Re: [PATCH v2] cpuidle: poll_state: Add time limit to poll_idle()

From: Rafael J. Wysocki
Date: Wed Mar 14 2018 - 08:08:18 EST


On Wednesday, March 14, 2018 1:04:50 PM CET Peter Zijlstra wrote:
> On Mon, Mar 12, 2018 at 10:36:27AM +0100, Rafael J. Wysocki wrote:
> > From: Rafael J. Wysocki <rafael.j.wysocki@xxxxxxxxx>
> >
> > If poll_idle() is allowed to spin until need_resched() returns 'true',
> > it may actually spin for a much longer time than expected by the idle
> > governor, since set_tsk_need_resched() is not always called by the
> > timer interrupt handler.
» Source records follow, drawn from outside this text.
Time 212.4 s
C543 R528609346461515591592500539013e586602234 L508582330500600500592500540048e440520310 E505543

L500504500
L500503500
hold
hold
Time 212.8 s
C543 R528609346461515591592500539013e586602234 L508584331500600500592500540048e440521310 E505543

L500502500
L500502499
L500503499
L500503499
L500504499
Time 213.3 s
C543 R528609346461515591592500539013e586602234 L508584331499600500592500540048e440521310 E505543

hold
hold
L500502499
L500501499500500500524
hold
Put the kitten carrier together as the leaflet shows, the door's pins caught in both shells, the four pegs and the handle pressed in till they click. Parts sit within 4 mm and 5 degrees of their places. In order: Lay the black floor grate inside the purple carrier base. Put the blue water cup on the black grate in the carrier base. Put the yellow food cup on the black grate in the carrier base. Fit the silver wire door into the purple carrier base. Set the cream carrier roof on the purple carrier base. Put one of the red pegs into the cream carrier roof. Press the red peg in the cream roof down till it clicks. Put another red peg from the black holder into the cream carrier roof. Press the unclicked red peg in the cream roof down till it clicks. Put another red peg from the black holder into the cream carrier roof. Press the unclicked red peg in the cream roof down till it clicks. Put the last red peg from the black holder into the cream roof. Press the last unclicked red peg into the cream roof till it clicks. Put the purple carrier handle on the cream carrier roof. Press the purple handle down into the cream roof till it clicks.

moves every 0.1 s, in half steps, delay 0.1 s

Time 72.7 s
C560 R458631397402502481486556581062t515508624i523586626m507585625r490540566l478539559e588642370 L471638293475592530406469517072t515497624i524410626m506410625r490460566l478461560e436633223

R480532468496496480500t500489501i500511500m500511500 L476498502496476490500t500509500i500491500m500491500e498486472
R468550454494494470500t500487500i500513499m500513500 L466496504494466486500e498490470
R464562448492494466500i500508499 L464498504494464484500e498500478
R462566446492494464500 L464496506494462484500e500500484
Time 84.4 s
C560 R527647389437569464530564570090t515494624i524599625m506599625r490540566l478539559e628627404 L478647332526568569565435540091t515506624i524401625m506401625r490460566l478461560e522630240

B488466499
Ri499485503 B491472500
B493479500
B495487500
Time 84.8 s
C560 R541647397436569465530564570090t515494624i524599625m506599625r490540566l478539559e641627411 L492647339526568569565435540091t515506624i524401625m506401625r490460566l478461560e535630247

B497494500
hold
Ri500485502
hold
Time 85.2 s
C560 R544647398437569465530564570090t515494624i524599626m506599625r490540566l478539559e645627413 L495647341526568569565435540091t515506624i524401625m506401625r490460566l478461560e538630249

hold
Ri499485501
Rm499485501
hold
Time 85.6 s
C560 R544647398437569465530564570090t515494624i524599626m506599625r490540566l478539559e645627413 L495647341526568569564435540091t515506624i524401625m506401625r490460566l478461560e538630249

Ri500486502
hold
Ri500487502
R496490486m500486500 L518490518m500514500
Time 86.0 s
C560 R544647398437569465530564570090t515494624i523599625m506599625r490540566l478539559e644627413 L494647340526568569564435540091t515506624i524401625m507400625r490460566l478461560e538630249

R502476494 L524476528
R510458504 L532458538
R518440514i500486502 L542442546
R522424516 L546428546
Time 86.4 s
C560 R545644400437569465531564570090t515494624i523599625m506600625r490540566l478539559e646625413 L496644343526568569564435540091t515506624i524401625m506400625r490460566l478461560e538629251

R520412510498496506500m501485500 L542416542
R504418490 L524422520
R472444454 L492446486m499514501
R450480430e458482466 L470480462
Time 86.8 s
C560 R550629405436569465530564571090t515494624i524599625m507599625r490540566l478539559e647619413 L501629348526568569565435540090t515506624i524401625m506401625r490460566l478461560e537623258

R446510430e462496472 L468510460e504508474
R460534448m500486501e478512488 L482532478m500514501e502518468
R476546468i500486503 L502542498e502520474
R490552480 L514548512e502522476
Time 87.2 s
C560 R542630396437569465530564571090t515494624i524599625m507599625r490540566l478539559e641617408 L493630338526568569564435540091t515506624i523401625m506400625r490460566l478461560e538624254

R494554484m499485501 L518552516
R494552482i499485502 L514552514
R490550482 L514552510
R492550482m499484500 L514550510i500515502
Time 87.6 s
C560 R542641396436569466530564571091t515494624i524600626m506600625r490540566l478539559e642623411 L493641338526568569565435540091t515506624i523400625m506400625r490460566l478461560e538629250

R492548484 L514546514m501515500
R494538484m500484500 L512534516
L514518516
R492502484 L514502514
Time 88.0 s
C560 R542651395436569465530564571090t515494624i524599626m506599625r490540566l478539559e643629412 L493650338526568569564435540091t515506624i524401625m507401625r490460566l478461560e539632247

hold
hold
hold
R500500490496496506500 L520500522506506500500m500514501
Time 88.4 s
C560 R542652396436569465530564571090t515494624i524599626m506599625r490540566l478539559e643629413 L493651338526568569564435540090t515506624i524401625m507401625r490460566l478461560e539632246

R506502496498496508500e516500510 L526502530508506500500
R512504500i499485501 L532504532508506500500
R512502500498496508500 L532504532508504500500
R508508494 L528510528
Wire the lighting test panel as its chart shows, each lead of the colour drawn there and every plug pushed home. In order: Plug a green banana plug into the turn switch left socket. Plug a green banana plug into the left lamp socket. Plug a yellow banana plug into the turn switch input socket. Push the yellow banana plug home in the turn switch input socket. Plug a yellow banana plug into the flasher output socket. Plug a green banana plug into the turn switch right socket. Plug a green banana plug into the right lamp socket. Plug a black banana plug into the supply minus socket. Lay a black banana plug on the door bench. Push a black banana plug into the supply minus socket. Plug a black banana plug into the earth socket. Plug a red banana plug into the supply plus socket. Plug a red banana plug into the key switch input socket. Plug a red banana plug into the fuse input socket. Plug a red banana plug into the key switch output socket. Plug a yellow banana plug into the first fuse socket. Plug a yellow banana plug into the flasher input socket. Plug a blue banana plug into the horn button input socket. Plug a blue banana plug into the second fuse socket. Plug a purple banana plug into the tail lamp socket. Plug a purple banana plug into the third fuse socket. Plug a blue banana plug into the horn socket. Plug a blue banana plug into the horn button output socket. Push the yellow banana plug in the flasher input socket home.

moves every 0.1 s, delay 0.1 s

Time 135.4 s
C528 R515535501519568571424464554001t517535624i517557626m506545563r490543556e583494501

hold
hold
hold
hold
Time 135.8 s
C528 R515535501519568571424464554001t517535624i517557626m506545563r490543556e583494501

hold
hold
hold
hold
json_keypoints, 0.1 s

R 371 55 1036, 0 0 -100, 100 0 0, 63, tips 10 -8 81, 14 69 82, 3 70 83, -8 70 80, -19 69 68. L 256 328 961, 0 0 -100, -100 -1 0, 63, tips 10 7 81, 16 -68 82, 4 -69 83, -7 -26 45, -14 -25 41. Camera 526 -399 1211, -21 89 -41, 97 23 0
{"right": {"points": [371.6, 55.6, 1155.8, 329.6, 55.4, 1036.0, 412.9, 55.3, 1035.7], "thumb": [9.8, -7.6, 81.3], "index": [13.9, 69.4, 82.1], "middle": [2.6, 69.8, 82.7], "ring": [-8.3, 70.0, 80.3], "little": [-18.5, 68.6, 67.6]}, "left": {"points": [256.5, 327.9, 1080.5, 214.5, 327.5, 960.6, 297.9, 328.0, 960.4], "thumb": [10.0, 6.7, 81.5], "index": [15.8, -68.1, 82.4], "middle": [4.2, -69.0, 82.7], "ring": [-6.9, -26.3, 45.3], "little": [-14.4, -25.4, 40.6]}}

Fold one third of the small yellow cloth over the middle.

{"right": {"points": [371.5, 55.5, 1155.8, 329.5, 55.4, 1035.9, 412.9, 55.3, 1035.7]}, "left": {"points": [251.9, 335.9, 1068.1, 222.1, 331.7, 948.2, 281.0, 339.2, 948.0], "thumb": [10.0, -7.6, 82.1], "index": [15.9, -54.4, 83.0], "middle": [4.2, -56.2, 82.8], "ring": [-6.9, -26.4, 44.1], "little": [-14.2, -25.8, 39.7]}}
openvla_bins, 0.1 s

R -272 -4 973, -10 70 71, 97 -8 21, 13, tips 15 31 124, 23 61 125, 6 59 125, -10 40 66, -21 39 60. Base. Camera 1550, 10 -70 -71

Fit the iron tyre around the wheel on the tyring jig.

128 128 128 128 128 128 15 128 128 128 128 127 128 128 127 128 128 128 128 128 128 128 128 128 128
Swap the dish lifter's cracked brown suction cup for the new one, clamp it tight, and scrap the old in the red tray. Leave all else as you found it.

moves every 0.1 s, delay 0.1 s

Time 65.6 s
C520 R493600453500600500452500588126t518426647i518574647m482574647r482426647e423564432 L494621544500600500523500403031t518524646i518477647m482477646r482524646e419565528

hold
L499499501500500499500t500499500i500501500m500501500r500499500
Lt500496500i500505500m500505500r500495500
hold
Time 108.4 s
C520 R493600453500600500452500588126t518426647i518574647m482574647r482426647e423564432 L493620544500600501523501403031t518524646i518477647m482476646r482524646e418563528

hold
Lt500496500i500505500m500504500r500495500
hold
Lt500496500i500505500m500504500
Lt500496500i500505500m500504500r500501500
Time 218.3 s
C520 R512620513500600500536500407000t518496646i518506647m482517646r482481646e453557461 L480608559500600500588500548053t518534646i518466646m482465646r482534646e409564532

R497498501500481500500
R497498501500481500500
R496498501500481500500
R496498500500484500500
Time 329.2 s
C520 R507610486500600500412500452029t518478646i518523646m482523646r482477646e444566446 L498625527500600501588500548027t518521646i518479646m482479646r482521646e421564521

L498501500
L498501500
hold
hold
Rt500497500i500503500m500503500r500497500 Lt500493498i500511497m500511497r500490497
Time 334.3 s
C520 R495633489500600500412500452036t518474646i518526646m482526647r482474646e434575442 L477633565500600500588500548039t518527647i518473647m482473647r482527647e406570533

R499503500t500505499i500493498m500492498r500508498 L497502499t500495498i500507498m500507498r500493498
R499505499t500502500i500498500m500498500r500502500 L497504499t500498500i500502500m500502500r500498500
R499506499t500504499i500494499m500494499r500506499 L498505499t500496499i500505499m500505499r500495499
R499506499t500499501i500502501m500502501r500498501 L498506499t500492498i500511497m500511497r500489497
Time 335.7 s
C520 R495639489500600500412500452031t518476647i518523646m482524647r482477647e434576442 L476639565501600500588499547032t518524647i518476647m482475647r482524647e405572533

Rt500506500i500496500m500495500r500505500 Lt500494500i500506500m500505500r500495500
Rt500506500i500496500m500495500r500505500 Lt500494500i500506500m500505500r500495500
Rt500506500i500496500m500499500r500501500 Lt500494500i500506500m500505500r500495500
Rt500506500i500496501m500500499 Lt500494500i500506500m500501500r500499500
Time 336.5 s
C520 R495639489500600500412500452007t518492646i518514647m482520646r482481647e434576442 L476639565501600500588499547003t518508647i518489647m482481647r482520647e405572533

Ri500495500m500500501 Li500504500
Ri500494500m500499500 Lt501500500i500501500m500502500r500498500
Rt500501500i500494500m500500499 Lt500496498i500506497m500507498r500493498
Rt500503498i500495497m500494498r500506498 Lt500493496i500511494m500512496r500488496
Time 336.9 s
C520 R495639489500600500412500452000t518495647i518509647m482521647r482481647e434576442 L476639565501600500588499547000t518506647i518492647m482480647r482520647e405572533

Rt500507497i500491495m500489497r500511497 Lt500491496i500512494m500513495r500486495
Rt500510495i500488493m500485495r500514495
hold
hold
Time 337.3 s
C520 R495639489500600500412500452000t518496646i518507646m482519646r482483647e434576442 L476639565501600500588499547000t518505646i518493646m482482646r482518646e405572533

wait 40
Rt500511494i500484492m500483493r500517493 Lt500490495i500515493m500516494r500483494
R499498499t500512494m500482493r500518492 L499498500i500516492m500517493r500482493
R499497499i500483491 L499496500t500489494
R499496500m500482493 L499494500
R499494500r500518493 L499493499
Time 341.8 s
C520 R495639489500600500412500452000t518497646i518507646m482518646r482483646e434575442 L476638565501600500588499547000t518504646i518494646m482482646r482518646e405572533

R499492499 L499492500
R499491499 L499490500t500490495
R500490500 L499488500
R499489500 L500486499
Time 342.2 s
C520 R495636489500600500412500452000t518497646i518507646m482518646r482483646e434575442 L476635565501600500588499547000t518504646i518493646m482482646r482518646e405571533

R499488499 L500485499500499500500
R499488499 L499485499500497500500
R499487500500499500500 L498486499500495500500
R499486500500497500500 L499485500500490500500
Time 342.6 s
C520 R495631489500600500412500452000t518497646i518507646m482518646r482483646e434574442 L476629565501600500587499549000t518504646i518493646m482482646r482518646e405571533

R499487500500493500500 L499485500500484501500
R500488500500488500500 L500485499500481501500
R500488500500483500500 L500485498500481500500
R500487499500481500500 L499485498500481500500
If that happens, the CPU may spend much
> > more time than anticipated in the "polling" state.
> >
> > To prevent that from happening, limit the time of the spinning loop
> > in poll_idle().
> >
> > Signed-off-by: Rafael J. Wysocki <rafael.j.wysocki@xxxxxxxxx>
> > ---
> >
> > -> v2: After additional testing reduce POLL_IDLE_TIME_CHECK_COUNT to 1000.
> >
> > ---
> > drivers/cpuidle/poll_state.c | 17 ++++++++++++++++-
> > 1 file changed, 16 insertions(+), 1 deletion(-)
> >
> > Index: linux-pm/drivers/cpuidle/poll_state.c
> > ===================================================================
> > --- linux-pm.orig/drivers/cpuidle/poll_state.c
> > +++ linux-pm/drivers/cpuidle/poll_state.c
> > @@ -5,16 +5,31 @@
> > */
> >
> > #include <linux/cpuidle.h>
> > +#include <linux/ktime.h>
> > #include <linux/sched.h>
> > #include <linux/sched/idle.h>
> >
> > +#define POLL_IDLE_TIME_CHECK_COUNT 1000
> > +#define POLL_IDLE_TIME_LIMIT (TICK_NSEC / 16)
> > +
> > static int __cpuidle poll_idle(struct cpuidle_device *dev,
> > struct cpuidle_driver *drv, int index)
> > {
> > + ktime_t start = ktime_get();
>
> I would recoomend not using ktime_get(), imagine the 'joy' if that
> happens to be the HPET.
>
> > local_irq_enable();
> > if (!current_set_polling_and_test()) {
> > + unsigned int time_check_counter = 0;
> > +
> > + while (!need_resched()) {
> > cpu_relax();
> > + if (time_check_counter++ < POLL_IDLE_TIME_CHECK_COUNT)
> > + continue;
> > +
> > + time_check_counter = 0;
> > + if (ktime_sub(ktime_get(), start) > POLL_IDLE_TIME_LIMIT)
> > + break;
> > + }
> > }
> > current_clr_polling();
>
> Since the idle loop is strictly per-cpu, you can use regular
> sched_clock() here. Something like:
>
> u64 start = sched_clock();
>
> local_irq_enable();
> if (!current_set_polling_and_test()) {
> while (!need_resched()) {
> cpu_relax();
>
> if (sched_clock() - start > POLL_IDLE_TIME_LIMIT)
> break;
> }
> }
> current_clr_polling();

Good idea!

> On x86 we don't have to use that time_check_counter thing, sched_clock()
> is really cheap, not sure if it makes sense on other platforms.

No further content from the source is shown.